En un mot, quels sont les prochains sujets qui vous passionneront ?

L.L. : Un projet un peu plus personnel. Je viens d’ouvrir un bureau à Casablanca et j’aimerais accompagner aussi des grandes entreprises marocaines dans la prise de conscience du statut que doit tenir la marque dans les organisations.

On était jusqu’à présent dans une logique, un système de pensée, où le marketing précédait la marque. Il faut maintenant se mettre dans une logique où c’est la marque qui précède le marketing et, plus globalement, l’ensemble des composantes de l’entreprise.

Je conclue mon livre en disant qu’il faut mettre les entreprises en ordre de marque. Si la marque reste bien une balise, un repère, pour le consommateur, elle doit avant tout être une boussole pour le collaborateur ; elle trace le chemin.

La marque n’est pas qu’un porte-voix (avec un x) ; elle est d’abord un porte-voie (avec un e). Et ce changement de paradigme, j’aimerais particulièrement avoir l’occasion de le mettre en œuvre au Maroc. C’est un pays en pleine transformation, où il règne un certain optimisme, une vraie croyance en un avenir meilleur.
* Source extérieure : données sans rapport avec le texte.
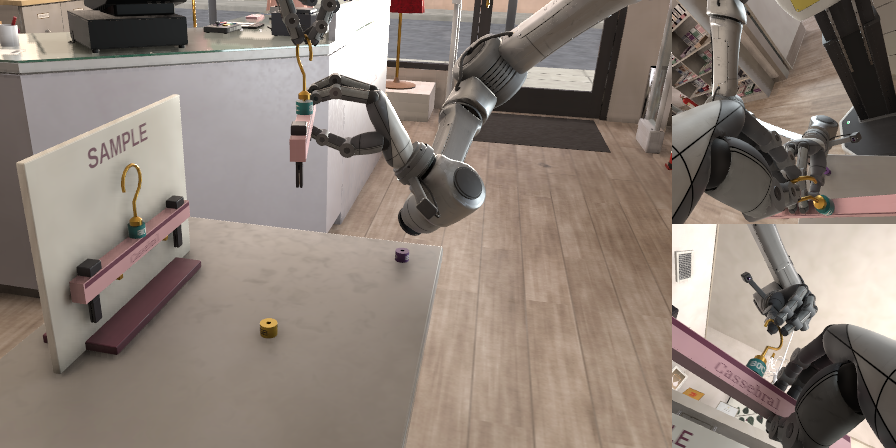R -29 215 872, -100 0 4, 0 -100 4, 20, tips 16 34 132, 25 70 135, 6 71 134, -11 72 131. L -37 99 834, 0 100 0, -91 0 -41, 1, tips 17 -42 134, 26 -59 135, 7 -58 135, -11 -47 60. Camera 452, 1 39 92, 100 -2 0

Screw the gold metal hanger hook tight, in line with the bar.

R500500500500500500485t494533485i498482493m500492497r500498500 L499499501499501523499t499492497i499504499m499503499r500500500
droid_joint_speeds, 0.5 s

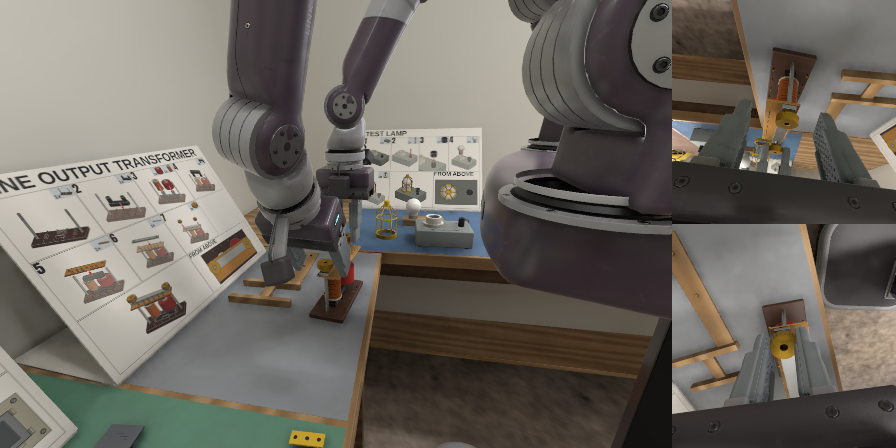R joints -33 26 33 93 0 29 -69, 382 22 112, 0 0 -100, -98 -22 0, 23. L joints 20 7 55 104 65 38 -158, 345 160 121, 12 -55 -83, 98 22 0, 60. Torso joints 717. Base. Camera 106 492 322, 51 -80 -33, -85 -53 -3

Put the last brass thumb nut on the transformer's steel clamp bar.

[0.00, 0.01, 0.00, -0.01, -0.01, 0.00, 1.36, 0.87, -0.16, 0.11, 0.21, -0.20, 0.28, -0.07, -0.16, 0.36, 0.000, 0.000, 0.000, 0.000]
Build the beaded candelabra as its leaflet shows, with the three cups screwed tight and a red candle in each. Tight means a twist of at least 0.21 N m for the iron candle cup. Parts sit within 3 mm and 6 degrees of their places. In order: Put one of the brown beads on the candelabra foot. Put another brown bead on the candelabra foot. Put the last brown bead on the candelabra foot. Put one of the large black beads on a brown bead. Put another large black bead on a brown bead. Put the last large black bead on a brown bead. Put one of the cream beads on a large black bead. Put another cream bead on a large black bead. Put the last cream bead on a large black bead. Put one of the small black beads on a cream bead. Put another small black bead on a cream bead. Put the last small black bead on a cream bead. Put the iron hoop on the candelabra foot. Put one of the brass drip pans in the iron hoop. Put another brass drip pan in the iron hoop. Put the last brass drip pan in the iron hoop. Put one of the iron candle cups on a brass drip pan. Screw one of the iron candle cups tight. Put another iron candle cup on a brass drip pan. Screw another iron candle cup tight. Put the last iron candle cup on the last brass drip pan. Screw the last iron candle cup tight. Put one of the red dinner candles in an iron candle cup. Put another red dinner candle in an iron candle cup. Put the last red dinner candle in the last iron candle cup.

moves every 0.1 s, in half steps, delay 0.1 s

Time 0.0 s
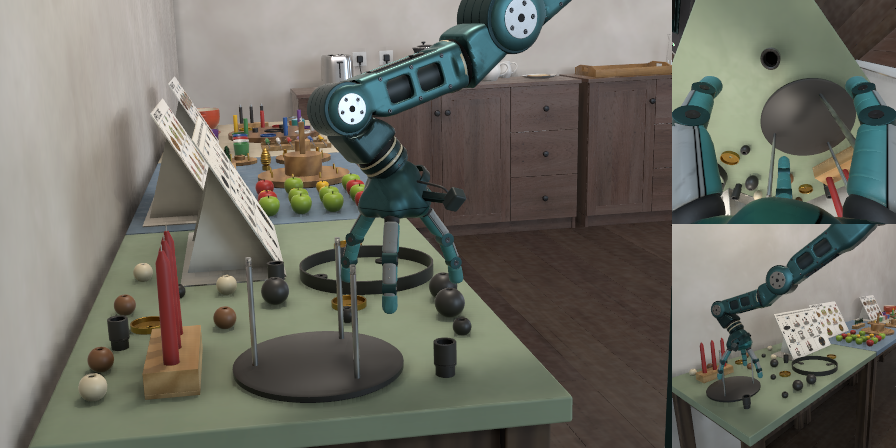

Je disais tout à l’heure qu’il n’y a de grande marque qu’à l’ombre d’un grand rêve ; je suis convaincu aussi qu’il n’y a de grand pays qu’à la lumière de grandes marques. Les marques sont des âmes de conquête !

Merci Loïk Lherbier


Merci Bertrand Jouvenot


Le livre : La marque, levier sratégique, Loïk Lherbier, Eyrolles, 2025.